NGSS Science and Engineering Practices

 

Precision and accuracy are two ways that scientists think about error. Accuracy refers to how close a measurement is to the true or accepted value. Precision refers to how close measurements of the same item are to each other. Precision is independent of accuracy. That means it is possible to be very precise but not very accurate, and it is also possible to be accurate without being precise. The best quality scientific observations are both accurate and precise.
 
A classic way of demonstrating the difference between precision and accuracy is with a dartboard.
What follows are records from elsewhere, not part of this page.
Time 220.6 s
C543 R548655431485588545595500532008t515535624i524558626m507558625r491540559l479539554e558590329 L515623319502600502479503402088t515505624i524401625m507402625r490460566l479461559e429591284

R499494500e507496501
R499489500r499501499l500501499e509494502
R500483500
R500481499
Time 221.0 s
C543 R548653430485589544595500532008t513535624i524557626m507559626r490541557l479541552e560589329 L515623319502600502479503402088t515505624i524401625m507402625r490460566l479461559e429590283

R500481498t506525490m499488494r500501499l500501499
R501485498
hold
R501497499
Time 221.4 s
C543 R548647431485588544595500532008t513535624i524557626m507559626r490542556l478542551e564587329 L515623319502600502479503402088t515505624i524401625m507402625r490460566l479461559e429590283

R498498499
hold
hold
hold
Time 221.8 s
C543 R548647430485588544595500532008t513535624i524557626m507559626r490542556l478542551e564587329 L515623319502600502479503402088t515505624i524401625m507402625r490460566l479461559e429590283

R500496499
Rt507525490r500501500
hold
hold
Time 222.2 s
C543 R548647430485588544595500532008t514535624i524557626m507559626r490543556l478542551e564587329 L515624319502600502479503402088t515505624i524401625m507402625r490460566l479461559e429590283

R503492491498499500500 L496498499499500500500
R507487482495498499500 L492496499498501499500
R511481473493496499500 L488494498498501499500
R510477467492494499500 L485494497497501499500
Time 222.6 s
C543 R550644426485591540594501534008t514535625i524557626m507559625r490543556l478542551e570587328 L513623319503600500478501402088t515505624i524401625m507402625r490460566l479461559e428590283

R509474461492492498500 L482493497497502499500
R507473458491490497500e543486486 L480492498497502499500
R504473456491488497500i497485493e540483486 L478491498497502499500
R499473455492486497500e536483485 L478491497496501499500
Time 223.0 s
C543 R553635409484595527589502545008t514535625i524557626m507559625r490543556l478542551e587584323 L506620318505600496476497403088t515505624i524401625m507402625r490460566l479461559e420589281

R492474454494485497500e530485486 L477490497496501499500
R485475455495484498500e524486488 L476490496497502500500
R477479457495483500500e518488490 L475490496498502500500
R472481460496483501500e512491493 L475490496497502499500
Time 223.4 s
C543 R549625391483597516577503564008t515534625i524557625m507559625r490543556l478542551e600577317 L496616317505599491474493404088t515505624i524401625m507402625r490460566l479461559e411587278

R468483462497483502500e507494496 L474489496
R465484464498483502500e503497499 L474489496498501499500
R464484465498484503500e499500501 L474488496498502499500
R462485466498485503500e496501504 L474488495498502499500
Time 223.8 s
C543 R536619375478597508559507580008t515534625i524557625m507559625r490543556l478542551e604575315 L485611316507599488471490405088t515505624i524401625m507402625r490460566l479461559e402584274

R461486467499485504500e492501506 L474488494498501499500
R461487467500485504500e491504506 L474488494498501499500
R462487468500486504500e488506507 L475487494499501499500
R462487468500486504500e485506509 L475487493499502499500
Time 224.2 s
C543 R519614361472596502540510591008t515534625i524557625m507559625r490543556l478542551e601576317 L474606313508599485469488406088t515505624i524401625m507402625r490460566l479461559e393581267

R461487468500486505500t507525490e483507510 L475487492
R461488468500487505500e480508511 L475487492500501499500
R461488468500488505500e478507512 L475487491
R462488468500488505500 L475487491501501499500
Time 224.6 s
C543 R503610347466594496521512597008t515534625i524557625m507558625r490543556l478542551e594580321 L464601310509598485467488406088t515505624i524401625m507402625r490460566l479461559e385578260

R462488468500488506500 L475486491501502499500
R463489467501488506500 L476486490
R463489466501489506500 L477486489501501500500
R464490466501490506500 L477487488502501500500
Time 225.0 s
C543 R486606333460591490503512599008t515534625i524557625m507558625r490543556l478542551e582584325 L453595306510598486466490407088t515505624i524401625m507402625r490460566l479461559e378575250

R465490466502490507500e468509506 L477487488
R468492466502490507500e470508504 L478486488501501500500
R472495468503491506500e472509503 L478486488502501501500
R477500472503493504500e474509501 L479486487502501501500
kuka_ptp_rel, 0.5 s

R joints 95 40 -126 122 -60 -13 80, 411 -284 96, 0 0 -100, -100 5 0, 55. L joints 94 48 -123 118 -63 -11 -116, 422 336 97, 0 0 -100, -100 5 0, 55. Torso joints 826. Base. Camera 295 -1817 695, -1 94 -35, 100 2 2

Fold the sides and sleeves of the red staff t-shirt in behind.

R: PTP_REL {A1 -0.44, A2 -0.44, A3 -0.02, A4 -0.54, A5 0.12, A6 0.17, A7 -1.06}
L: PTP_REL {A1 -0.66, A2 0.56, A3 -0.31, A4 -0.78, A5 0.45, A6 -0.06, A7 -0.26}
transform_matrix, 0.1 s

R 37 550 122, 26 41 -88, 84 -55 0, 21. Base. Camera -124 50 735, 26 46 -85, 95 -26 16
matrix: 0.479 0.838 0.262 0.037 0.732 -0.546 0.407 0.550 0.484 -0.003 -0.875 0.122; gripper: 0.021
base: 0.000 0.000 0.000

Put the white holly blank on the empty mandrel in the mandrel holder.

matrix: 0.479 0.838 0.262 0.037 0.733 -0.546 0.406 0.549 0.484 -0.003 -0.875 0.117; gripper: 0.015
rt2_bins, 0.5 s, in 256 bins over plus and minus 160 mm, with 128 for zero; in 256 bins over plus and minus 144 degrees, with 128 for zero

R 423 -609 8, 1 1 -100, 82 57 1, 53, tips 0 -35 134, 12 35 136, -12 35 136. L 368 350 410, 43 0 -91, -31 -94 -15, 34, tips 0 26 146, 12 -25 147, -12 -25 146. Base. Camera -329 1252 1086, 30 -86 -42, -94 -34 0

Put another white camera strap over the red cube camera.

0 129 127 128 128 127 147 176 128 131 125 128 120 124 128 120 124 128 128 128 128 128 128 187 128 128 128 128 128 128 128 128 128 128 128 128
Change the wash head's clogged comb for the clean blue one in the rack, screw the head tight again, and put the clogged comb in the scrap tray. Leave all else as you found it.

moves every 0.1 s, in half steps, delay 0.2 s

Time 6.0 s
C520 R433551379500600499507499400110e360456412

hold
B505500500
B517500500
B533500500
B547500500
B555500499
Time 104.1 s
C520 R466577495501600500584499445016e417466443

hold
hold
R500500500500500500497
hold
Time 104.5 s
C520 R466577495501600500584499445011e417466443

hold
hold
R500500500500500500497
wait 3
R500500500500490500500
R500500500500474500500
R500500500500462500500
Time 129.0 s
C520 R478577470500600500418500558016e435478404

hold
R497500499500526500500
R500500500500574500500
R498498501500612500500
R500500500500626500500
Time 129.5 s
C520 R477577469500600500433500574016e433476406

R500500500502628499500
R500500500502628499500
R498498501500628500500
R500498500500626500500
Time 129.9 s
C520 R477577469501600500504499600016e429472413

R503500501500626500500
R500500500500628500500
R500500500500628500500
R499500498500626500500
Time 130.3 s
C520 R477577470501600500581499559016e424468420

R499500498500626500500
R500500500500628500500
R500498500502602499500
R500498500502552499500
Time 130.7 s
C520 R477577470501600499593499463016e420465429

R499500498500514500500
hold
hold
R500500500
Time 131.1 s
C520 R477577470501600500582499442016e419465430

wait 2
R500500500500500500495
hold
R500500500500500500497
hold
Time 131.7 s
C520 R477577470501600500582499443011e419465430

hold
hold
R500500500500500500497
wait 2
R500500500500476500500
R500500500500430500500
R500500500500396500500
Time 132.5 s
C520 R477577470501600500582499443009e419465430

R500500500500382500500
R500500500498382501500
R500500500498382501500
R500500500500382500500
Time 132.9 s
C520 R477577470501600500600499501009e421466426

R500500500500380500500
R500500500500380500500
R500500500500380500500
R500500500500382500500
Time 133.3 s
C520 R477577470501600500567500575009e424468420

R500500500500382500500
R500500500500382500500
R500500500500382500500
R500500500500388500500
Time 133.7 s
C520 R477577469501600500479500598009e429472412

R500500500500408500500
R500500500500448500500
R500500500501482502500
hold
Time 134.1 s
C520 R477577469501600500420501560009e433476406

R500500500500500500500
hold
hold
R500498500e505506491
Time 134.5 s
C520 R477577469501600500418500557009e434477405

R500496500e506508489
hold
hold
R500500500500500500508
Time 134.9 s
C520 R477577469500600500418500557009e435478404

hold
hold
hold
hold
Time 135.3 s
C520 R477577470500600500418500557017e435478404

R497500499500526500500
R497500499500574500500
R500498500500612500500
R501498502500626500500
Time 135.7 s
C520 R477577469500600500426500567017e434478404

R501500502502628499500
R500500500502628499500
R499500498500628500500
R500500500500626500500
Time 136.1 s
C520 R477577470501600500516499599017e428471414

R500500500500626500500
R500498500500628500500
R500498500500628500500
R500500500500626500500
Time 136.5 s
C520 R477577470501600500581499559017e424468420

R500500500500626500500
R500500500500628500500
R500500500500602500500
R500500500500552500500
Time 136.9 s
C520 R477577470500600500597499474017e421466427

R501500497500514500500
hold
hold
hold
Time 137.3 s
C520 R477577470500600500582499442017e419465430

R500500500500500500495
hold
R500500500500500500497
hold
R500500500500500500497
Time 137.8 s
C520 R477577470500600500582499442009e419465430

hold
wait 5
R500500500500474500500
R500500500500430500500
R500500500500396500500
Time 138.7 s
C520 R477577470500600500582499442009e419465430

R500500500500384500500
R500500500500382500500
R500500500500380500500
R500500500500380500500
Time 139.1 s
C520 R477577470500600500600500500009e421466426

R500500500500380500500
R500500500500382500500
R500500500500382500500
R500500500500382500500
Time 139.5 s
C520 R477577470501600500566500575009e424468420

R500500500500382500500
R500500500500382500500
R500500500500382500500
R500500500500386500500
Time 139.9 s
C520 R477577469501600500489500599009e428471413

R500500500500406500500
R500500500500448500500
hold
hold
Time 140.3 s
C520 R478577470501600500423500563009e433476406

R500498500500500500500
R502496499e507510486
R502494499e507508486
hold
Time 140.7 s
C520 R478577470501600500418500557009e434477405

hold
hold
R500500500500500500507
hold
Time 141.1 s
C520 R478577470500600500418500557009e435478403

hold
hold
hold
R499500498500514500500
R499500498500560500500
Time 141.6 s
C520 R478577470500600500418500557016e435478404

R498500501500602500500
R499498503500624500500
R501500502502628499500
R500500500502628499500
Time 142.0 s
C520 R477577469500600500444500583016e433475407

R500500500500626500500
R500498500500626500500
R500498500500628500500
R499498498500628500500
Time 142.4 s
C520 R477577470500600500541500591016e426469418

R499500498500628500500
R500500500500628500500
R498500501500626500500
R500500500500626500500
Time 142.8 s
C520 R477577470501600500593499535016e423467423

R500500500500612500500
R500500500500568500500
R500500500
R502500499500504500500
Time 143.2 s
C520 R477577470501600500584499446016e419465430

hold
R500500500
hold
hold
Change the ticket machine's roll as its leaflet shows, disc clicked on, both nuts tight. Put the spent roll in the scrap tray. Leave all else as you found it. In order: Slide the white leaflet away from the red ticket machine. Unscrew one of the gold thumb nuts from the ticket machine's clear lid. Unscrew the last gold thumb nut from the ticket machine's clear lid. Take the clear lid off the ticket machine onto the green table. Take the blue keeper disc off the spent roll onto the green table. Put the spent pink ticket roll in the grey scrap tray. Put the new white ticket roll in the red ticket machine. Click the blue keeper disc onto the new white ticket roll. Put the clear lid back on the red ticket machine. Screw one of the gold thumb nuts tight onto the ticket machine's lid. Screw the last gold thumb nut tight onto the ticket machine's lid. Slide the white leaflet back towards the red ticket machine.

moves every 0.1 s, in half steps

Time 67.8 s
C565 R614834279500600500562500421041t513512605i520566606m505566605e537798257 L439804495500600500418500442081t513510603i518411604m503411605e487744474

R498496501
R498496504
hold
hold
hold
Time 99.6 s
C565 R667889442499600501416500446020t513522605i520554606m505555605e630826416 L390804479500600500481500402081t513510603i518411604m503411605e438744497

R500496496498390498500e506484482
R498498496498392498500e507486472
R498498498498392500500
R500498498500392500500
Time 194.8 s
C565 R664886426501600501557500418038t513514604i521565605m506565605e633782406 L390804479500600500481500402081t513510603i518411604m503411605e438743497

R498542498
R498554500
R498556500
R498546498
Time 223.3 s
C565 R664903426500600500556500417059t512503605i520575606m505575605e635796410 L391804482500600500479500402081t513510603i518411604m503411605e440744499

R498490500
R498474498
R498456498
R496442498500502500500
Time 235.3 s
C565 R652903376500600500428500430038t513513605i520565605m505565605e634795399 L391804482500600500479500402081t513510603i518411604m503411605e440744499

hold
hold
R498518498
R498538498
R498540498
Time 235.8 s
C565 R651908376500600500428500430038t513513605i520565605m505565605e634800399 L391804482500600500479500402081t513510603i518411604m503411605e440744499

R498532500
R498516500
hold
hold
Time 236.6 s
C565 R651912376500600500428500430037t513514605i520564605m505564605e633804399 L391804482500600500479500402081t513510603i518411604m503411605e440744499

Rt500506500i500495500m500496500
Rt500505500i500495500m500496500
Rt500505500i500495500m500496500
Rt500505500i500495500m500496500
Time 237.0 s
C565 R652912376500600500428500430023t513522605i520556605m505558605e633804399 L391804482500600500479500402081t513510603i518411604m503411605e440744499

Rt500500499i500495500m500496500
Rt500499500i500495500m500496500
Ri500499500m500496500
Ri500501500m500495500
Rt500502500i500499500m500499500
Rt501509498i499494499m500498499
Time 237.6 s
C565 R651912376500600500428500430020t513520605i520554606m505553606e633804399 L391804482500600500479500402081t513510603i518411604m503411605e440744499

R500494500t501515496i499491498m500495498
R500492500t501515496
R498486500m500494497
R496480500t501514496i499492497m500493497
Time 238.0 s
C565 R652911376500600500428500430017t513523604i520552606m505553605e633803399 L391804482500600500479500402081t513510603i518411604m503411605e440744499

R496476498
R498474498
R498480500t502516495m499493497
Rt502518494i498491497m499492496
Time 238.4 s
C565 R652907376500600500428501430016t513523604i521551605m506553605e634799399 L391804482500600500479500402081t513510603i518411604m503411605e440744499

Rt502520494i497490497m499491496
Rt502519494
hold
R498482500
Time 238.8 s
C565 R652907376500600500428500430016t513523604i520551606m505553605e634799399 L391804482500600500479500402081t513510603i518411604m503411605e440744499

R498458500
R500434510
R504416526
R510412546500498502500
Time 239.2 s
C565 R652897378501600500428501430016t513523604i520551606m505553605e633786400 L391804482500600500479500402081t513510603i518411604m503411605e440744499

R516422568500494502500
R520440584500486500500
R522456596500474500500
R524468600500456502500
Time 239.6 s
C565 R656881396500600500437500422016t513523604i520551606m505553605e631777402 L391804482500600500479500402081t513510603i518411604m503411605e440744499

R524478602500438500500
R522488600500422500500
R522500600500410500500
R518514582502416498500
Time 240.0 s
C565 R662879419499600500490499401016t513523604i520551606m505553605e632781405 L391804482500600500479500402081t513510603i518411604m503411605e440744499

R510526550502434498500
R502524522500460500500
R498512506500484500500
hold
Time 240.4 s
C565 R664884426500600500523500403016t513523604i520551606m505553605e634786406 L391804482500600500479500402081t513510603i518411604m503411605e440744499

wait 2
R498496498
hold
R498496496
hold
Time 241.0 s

Think of the bulls-eye (center) of a dartboard as the true value. The closer darts land to the bulls-eye, the more accurate they are. 
  • If the darts are neither close to the bulls-eye, nor close to each other, there is neither accuracy, nor precision (SF Fig. 1.5 A).  
  • If all of the darts land very close together, but far from the bulls-eye, there is precision, but not accuracy (SF Fig. 1.5 B).   
  • If the darts are all about an equal distance from and spaced equally around the bulls-eye there is mathematical accuracy because the average of the darts is in the bulls-eye. This represents data that is accurate, but not precise (SF Fig. 1.5 C). However, if you were actually playing darts this would not count as a bulls-eye!
  • If the darts land close to the bulls-eye and close together, there is both accuracy and precision (SF Fig. 1.5 D).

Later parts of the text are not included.